Tree structure of instrument prices, returned as a MATLAB® structure of trees containing vectors of instrument prices and observation times for each node. Within PriceTree:

• PriceTree.PTree contains the clean prices.

• PriceTree.tObs contains the observation times.

• PriceTree.Connect contains the connectivity vectors. Each element in the cell array describes how nodes in that level connect to the next. For a given tree level, there are NumNodes elements in the vector, and they contain the index of the node at the next level that the middle branch connects to. Subtracting 1 from that value indicates where the up-branch connects to, and adding 1 indicated where the down branch connects to.

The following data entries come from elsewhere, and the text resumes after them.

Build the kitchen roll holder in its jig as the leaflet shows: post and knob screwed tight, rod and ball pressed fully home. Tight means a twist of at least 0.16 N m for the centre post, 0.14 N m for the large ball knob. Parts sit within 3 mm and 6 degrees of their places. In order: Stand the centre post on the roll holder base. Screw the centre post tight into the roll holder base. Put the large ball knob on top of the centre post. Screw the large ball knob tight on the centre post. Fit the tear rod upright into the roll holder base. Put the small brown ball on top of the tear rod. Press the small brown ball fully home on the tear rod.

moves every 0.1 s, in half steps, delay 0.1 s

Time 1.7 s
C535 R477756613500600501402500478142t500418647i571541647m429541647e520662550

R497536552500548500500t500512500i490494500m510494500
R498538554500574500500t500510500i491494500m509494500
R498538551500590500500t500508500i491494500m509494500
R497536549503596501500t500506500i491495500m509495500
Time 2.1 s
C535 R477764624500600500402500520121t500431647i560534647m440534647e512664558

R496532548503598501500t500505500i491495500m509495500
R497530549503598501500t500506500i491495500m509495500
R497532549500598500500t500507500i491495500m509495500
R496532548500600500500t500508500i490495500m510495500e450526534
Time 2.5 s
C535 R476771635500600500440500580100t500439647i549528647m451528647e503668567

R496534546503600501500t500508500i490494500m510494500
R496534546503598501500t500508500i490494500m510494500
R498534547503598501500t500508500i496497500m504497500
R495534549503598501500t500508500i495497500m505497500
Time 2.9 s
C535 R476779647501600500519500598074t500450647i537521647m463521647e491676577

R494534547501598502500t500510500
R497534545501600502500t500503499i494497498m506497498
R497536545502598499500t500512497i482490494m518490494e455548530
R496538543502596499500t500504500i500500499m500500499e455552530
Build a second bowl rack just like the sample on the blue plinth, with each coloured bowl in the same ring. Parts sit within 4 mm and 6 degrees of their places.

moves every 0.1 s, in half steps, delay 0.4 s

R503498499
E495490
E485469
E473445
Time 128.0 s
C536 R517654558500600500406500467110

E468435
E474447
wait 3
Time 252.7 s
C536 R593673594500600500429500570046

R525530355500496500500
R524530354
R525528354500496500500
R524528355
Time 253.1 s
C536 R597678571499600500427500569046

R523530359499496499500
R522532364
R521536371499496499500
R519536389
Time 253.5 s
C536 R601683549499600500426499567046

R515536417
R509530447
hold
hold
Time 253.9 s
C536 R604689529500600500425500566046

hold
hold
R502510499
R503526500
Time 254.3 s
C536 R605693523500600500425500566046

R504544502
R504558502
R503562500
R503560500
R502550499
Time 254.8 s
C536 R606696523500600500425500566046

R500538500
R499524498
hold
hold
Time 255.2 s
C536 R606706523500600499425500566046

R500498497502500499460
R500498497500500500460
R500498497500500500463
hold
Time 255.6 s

• PriceTree.Probs contains the probability arrays. Each element of the cell array contains the up, middle, and down transition probabilities for each node of the level.

## References

[1] Cox, J., Ingersoll, J.,and S. Ross. "A Theory of the Term Structure of Interest Rates." Econometrica. Vol. 53, 1985.

[2] Brigo, D. and F. Mercurio. Interest Rate Models - Theory and Practice. Springer Finance, 2006.

[3] Hirsa, A. Computational Methods in Finance. CRC Press, 2012.

[4] Nawalka, S., Soto, G., and N. Beliaeva. Dynamic Term Structure Modeling. Wiley, 2007.

[5] Nelson, D. and K. Ramaswamy. "Simple Binomial Processes as Diffusion Approximations in Financial Models." The Review of Financial Studies. Vol 3. 1990, pp. 393–430.